6222 sayılı yasa gerçekten suçla orantılı olmayan ağır cezayı mueyyideler içermektedir. Yasa bu açıdan ceza hukuku prensibleri ile çelişmektedir..Yasanı bir başka rahatsızlık yaratan tarafı ise yasalaşma sürecidir. Bugün içeride bulun kişilere karşı  yapılan operasyon 2010 Aralık ayında başlıyor. Yani maçlar devam ederken.. Şöyle düşünün suç işlenirken yasa çıkıyor ve şike eylemine hapis cezası müeyyidesi getiriliyor. Bir yerde bir eylem yapılıyor..1. lig maçları devam ediyor..İddiaya göre maçlara Aziz Yıldırım Suç Örgütü müdahele ediyor..Siz suçun işlenişini seyrediyorsunuz..Aylardan 2010 Aralık..Mahkemeden şüphelilerin dinlenmesi ve teknik takip için karar çıkartıyorsun.. Ortada 6222 sayılı yasa yok..Bu nedenle bu yasaya göre telefon dinleme ve teknik takip için mahkemeden karar almak mümkün değil..İşi kitabına uyduruyorsunuz ve suç örgütüne karşı bu kararları alıyorsunuz.. Daha burada başlıyor hukusuzluk..Son yıllarda adalet sistemimiz bu suç örgütü kavramı ile sakatlanmış durumda.. Bugün Türkiye’de gazeteciler bu suç örgütü düzenlemesinden tutuklular..Her tarafa çekilebilecek bir düzenleme..Her suçu bu kavrama sokabilirisiniz..hırsızlık, hakaret, iftira, her suçu… Devam eden bir  eylem var, siz seyrediyorsunuz ve düşünüyorsunuz ”bu eylemi suç yapmalı, hem de ağır cezalar getirelim, bir de suç örgütü ekleyim yasaya..”  Ve öyle de yapıyorsunuz..Eylem devam ederken eylemi suç olarak tarif ediyorsunuz ve bir yasa çıkrarak ağır cezayı müeyyideler getiriyorsunuz.. Böyle bir durum  ancak bizim ülkemizde olabilir..

TOPLUMSAL YARAR

Her  ceza maddesi bir toplumsal yararı ve hukuki değeri korur..Önce toplumda bir kanaat oluşacak bu eylemin suç kabul edilmesi ve cezalandırılması konusunda..Bunun  için önce kamuoyu bu eylemi ve cezai müeyyidesini tartışmalı, korunacak hukuki değer netlik kazanmalı ve sonra düzenleme yapılmalı..Bu yasanın çıkışında böyle bir yol izlenmiyor..

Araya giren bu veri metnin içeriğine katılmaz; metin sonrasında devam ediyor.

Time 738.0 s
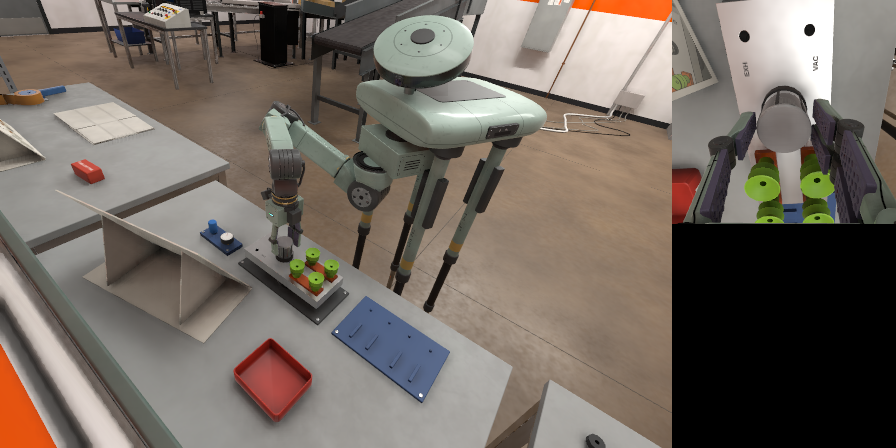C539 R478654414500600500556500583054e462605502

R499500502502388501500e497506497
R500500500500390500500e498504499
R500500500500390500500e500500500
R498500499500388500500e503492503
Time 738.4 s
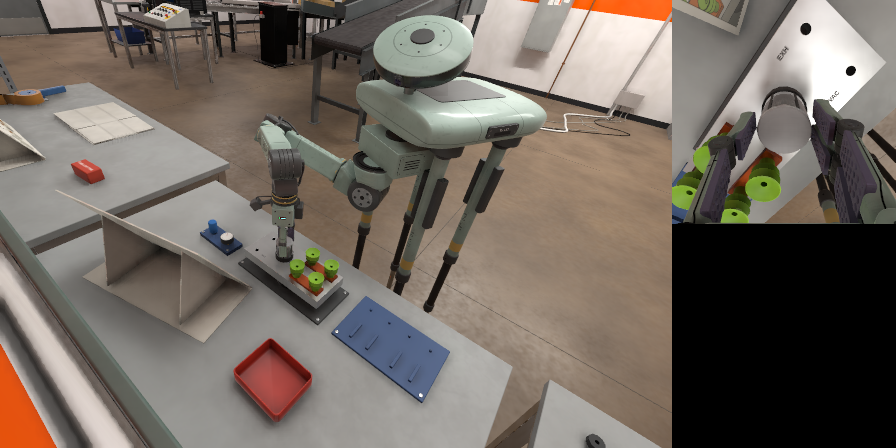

YASANIN ADI İLE TOPLUMUN KAVRAYIŞI ARASINDA FARKLILIKLAR VAR

Yasanı adı ile koruduğu hukuki değer arasında çelişki var..Yasanın adı Sporda Şiddet Ve Düzensizliğin Önlenmesine Dair Kanun…Kamuoyundaki adı Şike Yasası.. Yasanın toplum tarafından algılanması ile adı arasında bir çelişki var..İşte bu çelişki bile cezanın yasallaşması sürecindeki hastalığı ortaya koyuyor..Şimdi bu yasa  Şike Yasası mı yoksa   Sporda Şiddet Ve Düzensizliğin Önlenmesine Dair Kanun’ mu? Gerçekte Şike Yasası..Peki neden farklı bir isim verildi?Bu bir kandırmaca, şark kurnazlığı..Herkes yasanın adına bakıp futbolda şiddetin önlenmesi için çıkarıldığını düşündü..Oysa yasa futbolda şiddetin önlenmesinden daha çok şikeyi cezalandırıyor ve bu yüzdende toplumda Şike Yasası diye anılıyor..

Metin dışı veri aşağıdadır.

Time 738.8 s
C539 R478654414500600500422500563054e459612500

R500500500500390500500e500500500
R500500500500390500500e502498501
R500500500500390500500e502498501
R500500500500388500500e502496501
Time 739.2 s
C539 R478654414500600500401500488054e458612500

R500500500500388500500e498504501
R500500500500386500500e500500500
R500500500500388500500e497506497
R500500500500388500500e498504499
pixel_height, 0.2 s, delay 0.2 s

YASA SUÇLA ORANTISIZ CEZALAR İÇERİYOR

Cezaların orantılılığı ceza hukukunun temel prensiplerindendir. Şike Yasası’nın 11. Maddesi suçla orantılı olmayan ağır cezalar içermektedir.  Maddenin 1. Fıkrası maçın sonucunu etkilemek amacıyla bir başkasına  menfaat temin eden kişiye 5 yıldan 12 yıla kadar hapis, yirmi bin iş günü adli para cezası öngörüyor..Tabii suça katılanlarada aynı ceza..Şike yapanla teklif eden şike konusunda anlaşmaya varamasa da 3. Fıkraya göre aynı ceza ile cezalandırılıyor..Suç kamu görevlisi, klüp yöneticisi, suç örgütleri  tarafından işlenmişse  ceza % 50 artırılıyor, yani ceza 7.5 ile 18 yıl arasında olacak ve adli para cezası da otuz bin iş günü…

ŞİKE MUTLAKA CEZALANDIRILMALI

Şike mutlaka cezalandırılmalı, ancak suç ve ceza önce toplum tarafında özümsenmeli, sonra da suç ile ceza orantılı olmalı..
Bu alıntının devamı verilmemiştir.